Highlights & Insights

  1. First unified promptable segmentation model for camera + LiDAR: Fills the gap in multimodal segmentation foundation models.
  2. Innovation in cross-modal prompting: Prompts from one modality guide segmentation in the other, substantially improving annotation efficiency.
  3. Elegant design of UMPE: Lifts image features into 3D space via depth estimation, enabling both modalities to interact in a shared space.
  4. Engineering value of the data engine: Combining VFMs, 4D reconstruction, and cross-modal fusion, it constructs large-scale high-quality pseudo-labels.
  5. Waymo-4DSeg dataset: 300K+ masklets covering vehicles, pedestrians, buildings, and other categories, with object sizes ranging from 10 voxels to 200K voxels.

Limitations & Future Work

  1. Dependence on depth estimation quality: The image-to-3D lifting in UMPE relies on depth estimation; depth errors degrade cross-modal alignment accuracy.
  2. Remaining gap in LiDAR performance: LiDAR mIoU of 55.7% is substantially lower than image mIoU of 69.8%, indicating that stronger feature extraction for point clouds is still needed.
  3. Cross-modal IoU of only 0.56: Label quality from the data engine still has room for improvement.
  4. Training limited to Waymo: Although nuScenes generalization is evaluated, training data diversity is limited.
  5. Downstream task impact not evaluated: The transferability of SAM4D annotations to tasks such as 3D detection or trajectory prediction has not been verified.
  • vs.

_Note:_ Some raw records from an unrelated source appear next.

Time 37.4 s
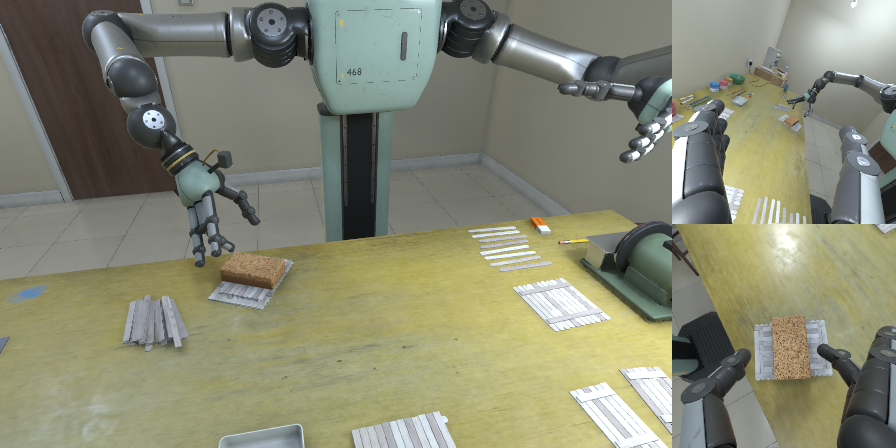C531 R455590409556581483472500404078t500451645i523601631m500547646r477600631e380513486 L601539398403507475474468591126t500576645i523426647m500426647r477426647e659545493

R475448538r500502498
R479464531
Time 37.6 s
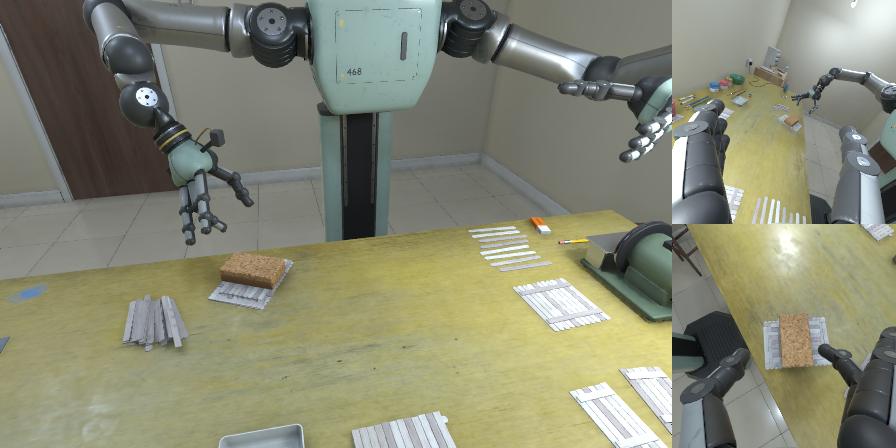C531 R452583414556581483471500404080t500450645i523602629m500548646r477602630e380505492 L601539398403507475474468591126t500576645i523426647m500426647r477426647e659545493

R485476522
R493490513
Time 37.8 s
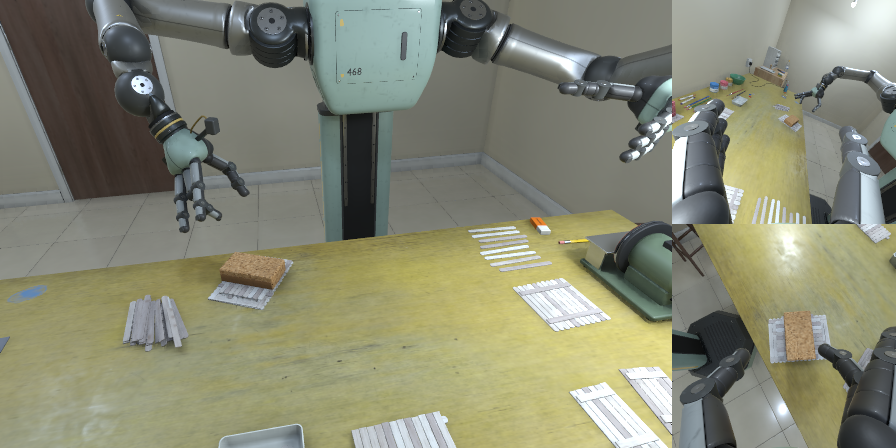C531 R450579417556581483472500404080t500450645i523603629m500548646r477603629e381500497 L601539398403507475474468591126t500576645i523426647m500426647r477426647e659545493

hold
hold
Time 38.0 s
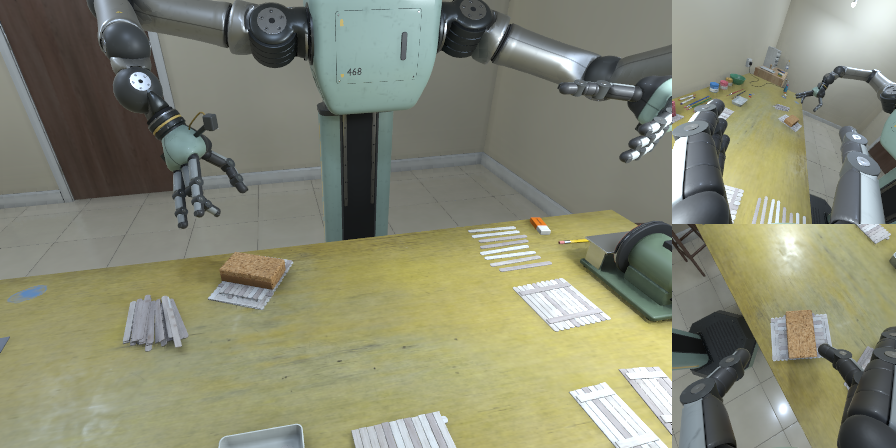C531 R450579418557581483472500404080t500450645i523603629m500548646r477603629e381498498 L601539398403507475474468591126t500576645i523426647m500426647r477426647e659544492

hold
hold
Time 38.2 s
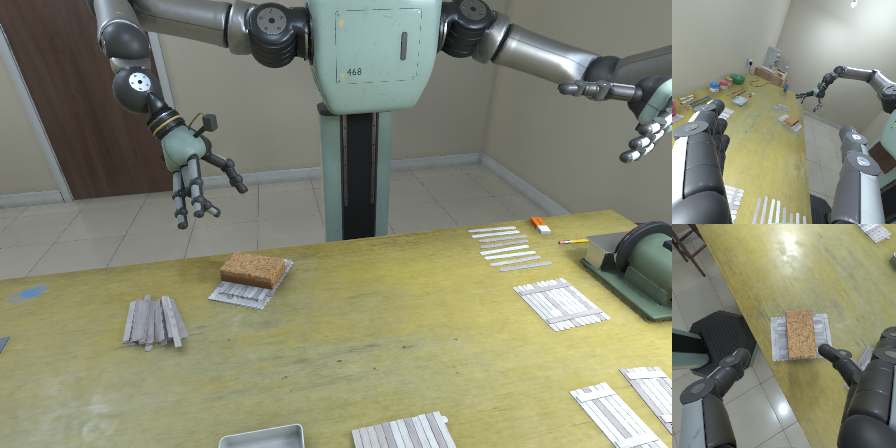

SAM2: SAM2 supports video segmentation only; SAM4D extends to camera + LiDAR multimodal streams.
  • vs. PointSAM/SAL: These methods build promptable segmentation solely on point clouds; SAM4D unifies 2D and 3D.
  • vs. BEVFusion et al.: Multimodal perception methods produce 3D predictions; SAM4D simultaneously outputs 2D and 3D segmentation masks.
  • The Lift-Splat-Shoot paradigm is adopted within UMPE to lift 2D features into 3D space.
  • The data engine design (VFM → 4D reconstruction → cross-modal fusion) offers a new paradigm for autonomous driving data bootstrapping.

Rating

  • Novelty: ⭐⭐⭐⭐⭐ — The first promptable segmentation foundation model unifying camera and LiDAR streams; both the task formulation and model design represent significant advances.
  • Experimental Thoroughness: ⭐⭐⭐⭐ — Multiple evaluation settings with thorough ablations, though LiDAR segmentation baseline comparisons are limited.
  • Writing Quality: ⭐⭐⭐⭐ — The three contributions (task, model, data) are presented with a clear and well-organized structure.
  • Value: ⭐⭐⭐⭐⭐ — Substantial potential impact on multimodal data annotation efficiency; represents an important extension of the SAM family to autonomous driving.